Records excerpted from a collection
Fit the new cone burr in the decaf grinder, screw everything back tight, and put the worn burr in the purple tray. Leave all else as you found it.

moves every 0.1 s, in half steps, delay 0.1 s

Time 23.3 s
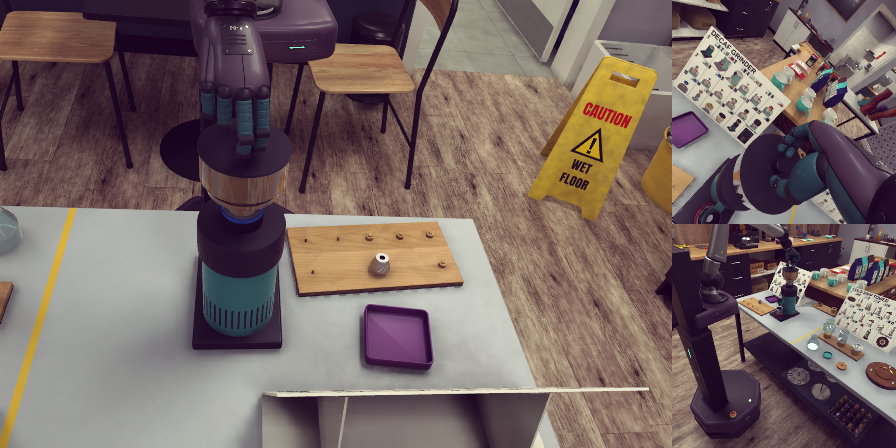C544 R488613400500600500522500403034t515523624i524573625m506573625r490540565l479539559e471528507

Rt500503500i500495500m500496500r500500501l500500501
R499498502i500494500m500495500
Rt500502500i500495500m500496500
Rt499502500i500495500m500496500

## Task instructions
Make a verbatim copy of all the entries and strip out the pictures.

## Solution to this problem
Fit the new cone burr in the decaf grinder, screw everything back tight, and put the worn burr in the purple tray. Leave all else as you found it.

moves every 0.1 s, in half steps, delay 0.1 s

Time 23.3 s
C544 R488613400500600500522500403034t515523624i524573625m506573625r490540565l479539559e471528507

Rt500503500i500495500m500496500r500500501l500500501
R499498502i500494500m500495500
Rt500502500i500495500m500496500
Rt499502500i500495500m500496500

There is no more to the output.